5) Pedestrian Flow over Multiple Pairs of Origins and Destinations.
Two main advantages of using UNA in python are automation and scallability. In this section, we’ll se how we can automate estimating flows over multiple pairs of origins and destinations. A task that takes a lot of time if done on a GUI software. We will create a pairing table: a table that define what origin, destination, and parameters are used to generate flow in each pair.
[1]:
import madina as md
import madina.una.tools as una
import pandas as pd
import os
import multiprocessing
from pathlib import Path
We will be using the sample data from Somerville, MA provided in the folder Cities/Somerville/Data.
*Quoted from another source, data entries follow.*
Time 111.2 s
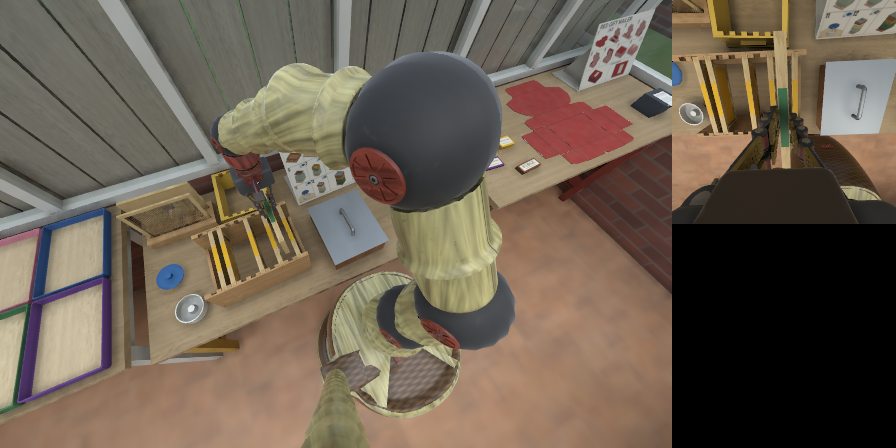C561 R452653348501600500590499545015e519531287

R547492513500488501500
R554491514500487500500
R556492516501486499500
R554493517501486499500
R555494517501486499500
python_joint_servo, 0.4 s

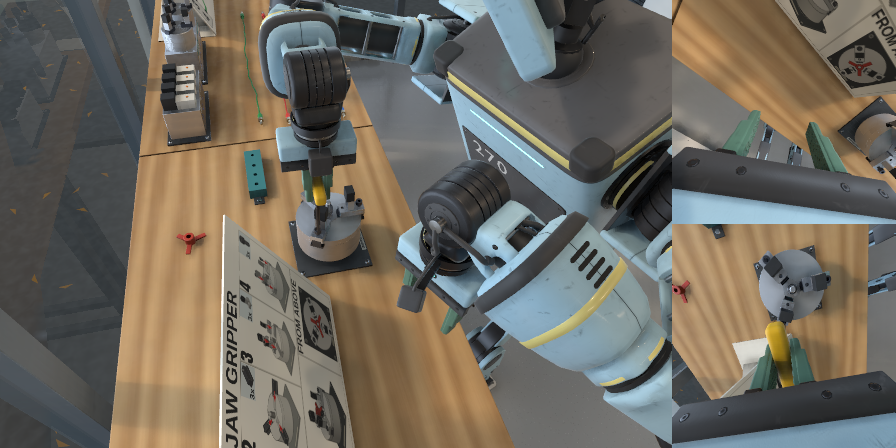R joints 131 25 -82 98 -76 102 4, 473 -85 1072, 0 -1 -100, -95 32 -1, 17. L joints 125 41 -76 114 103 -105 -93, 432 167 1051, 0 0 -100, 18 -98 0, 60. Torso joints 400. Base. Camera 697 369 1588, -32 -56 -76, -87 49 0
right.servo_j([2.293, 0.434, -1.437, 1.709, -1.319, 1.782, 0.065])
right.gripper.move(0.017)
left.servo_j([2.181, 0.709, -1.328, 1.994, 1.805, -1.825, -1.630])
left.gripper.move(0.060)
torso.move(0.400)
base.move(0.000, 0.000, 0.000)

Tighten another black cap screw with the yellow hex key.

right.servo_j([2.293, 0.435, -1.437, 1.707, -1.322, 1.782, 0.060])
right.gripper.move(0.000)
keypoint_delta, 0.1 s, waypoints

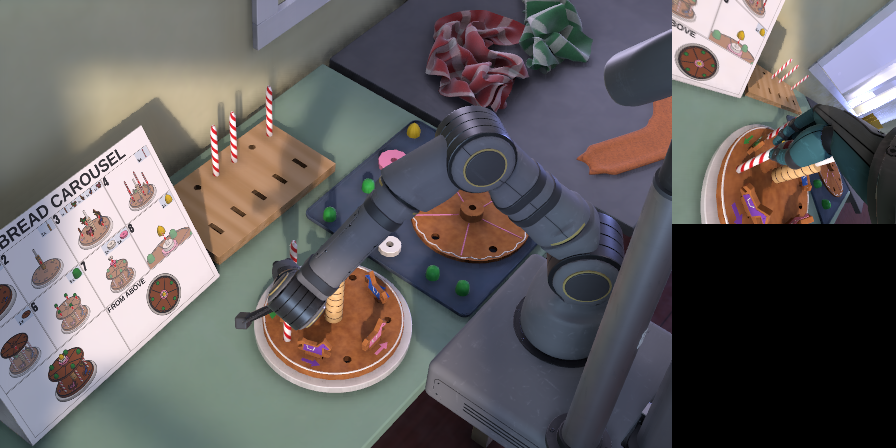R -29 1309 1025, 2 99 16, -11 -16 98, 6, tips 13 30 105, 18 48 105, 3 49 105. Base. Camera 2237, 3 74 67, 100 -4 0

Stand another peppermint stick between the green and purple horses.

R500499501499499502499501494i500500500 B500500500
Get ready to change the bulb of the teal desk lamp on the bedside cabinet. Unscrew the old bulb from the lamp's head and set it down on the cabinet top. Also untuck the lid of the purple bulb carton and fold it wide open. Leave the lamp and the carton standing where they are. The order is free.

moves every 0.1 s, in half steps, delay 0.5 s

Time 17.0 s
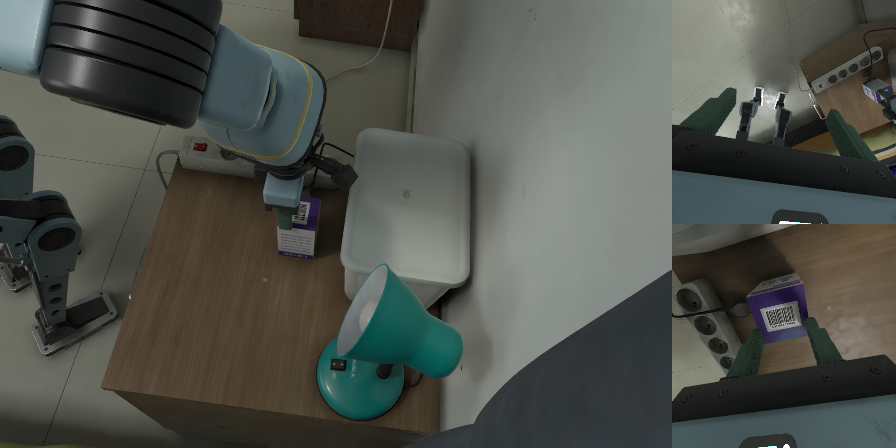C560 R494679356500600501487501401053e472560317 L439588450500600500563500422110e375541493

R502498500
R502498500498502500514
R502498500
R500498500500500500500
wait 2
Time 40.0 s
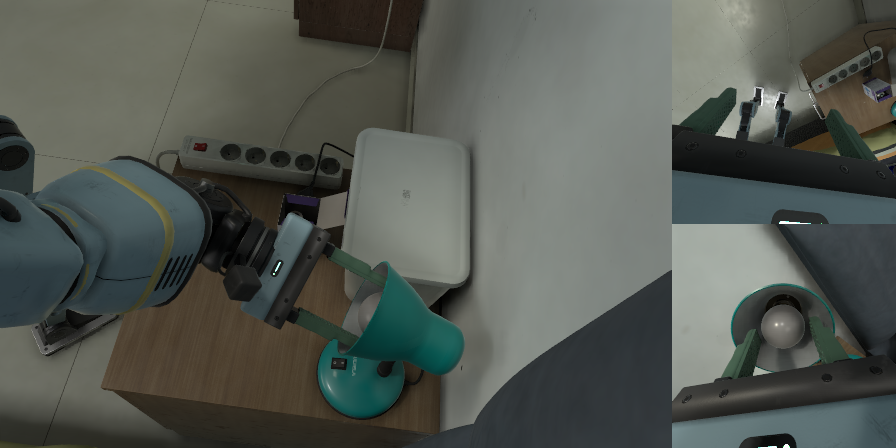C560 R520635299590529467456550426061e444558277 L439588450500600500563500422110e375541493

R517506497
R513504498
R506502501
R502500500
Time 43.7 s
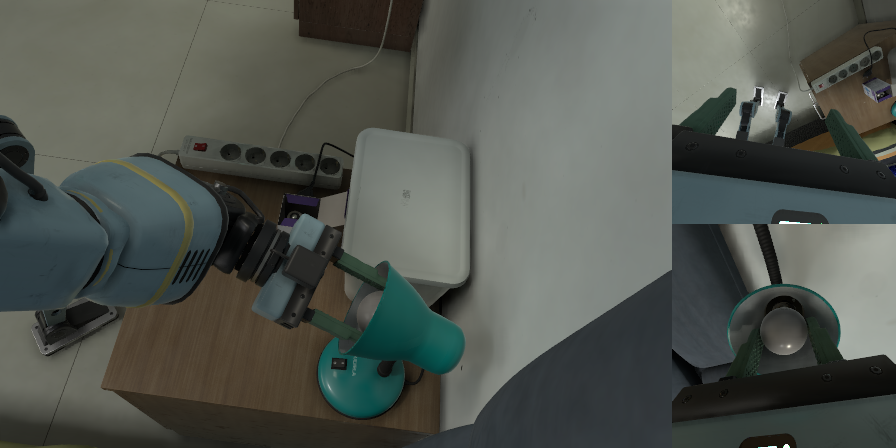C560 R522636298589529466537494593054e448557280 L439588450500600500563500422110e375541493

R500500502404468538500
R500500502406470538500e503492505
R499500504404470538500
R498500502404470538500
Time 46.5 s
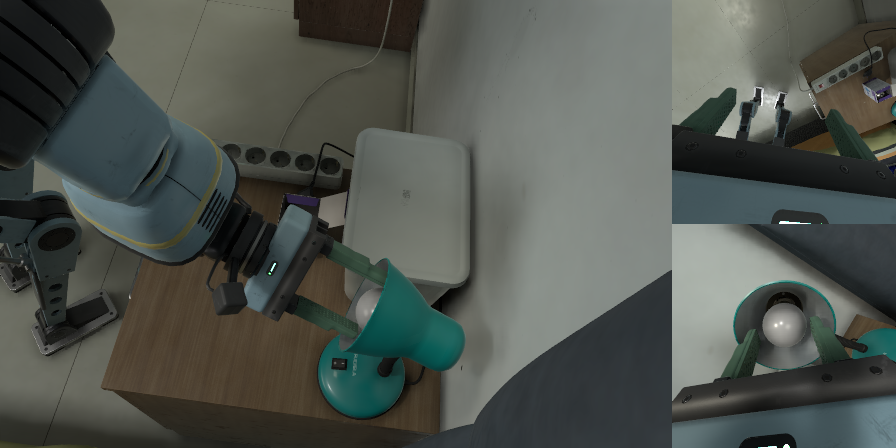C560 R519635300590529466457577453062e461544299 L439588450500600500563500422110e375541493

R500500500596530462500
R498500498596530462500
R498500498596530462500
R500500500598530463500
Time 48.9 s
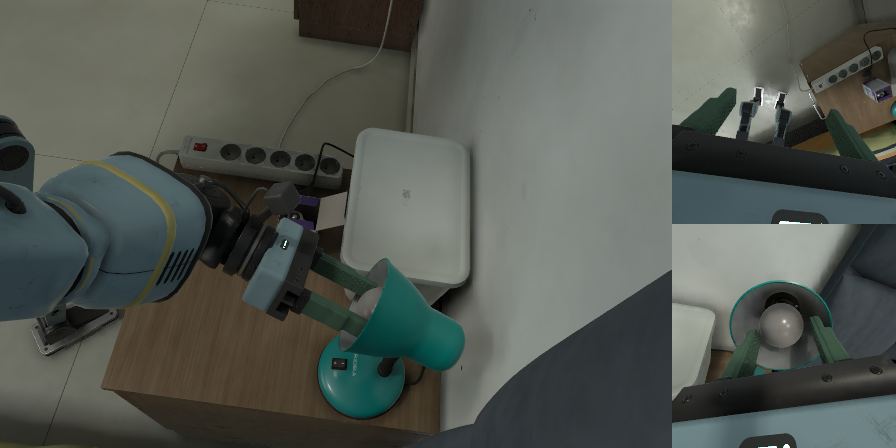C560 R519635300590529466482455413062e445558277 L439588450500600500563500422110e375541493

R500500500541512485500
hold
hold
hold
The data files must all be in thw same CRS, and all must be clipped to the same analysis area. We want to store all the results in a folder called Cities/Somerville/Simulations/Baseline
[2]:
data_folder = os.path.join("Cities", "Somerville", "Data")
output_folder = os.path.join("Cities", "Somerville", "Simulations", "Baseline")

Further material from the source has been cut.